Why do they keep moving? I call it the Quest for Illegitimate Religious Certainty. The QIRC might explain how it is that folk would be interested in trying to resurrect late medieval predestinarian theology, piety, and practice and have the unmitigated gall and the unrelieved ignorance to call it “Reformed.” Because they are still basically American evangelicals and fundamentalists. They’re still making it up as they go along. They’re not really in submission to the church. They’ve not married any tradition. They’re still autonomous, ecclectic, individualists. Say what you will about Robert Sungenis, but at least he had the integrity to follow through on his principles and join the Roman communion. At least he got married, as it were, to a real tradition, at least he stopped making things up on his own. Obviously, from a confessional Reformed point of view, we would say he got married to the wrong wife! Some of us might, in our more cantankerous moments, that he married the whore of babylon, but at least he got married.

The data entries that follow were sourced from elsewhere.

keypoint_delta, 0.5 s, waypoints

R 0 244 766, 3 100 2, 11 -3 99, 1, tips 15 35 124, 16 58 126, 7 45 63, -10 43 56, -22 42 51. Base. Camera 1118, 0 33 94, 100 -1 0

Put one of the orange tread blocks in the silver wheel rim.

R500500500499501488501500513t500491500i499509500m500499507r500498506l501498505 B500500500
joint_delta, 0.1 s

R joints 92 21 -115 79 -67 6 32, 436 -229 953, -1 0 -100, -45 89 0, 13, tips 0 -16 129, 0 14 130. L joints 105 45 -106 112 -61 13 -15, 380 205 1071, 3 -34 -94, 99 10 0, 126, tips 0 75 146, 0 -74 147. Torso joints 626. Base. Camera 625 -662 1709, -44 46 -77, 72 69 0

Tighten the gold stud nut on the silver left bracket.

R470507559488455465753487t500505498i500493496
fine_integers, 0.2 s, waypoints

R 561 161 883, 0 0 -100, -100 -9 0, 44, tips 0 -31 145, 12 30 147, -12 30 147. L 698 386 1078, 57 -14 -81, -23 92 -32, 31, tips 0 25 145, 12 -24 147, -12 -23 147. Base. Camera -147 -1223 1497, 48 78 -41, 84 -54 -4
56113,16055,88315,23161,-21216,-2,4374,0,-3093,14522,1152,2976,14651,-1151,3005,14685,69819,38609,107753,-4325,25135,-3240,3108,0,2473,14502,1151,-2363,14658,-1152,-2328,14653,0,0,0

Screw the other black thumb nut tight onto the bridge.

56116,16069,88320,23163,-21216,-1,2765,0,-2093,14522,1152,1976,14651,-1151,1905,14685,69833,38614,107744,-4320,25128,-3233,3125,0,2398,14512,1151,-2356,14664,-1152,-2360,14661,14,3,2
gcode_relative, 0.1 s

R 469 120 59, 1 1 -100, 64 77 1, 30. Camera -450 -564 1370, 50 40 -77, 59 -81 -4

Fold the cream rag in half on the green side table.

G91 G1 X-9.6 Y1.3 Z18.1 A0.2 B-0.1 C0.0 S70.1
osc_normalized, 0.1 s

American religion, to the degree it is distinctly American, is entrepreneurial. It’s a business. It’s a product. It needs a market, a niche. My guess is, and I may be wrong, these cats are selling smells and bells just like the emerging folks are selling cell groups, candles, and whatever. This gets us to the other Q (and they go hand-in-glove): QIRE, the Quest for Illegitimate Religious Experience. Schleiermacher sent most modern religion down the subjectivist path of trying to recover Jesus’ religious experience. The Holy Grail of modern religion has been the search for the ultimate religious high, the most intense religious experience. Whoever has the best product draws the largest number of customers. Evangelicals want nothing if not the best religious experience and, having overcome their phobia of robes and candles—post-fundamentalism—they’re ready for it. How many times can you sing “Shine, Jesus Shine” until your ears begin to bleed? Okay, if the Qs are still determinative, what next? Why not an Roman/”Reformed” amalgam? Who is to say it can’t be done? This is America!

Finally, what have we learned from this episode class?

Predestination is not enough. Say it with me: “Predestination is not enough.” Lots of theologians and congregations, who are not Reformed, have been “predestinarian.” Predestination is a necessary condition (one can’t be Reformed without it) but not a sufficient condition (just having it doesn’t make a congregation Reformed) of being Reformed.

What defines the Reformed faith? It is the Word of God as confessed by the Reformed Churches in the Reformed confessions. We understand the Word of God to teach only two holy sacraments: Baptism and the Lord’s Supper. If you want to have seven sacraments, fine, if you want to play at being papist without placing yourself into submission to the Roman see, fine, but please, for the love of all that’s good and true, don’t call yourself Reformed: we don’t know you.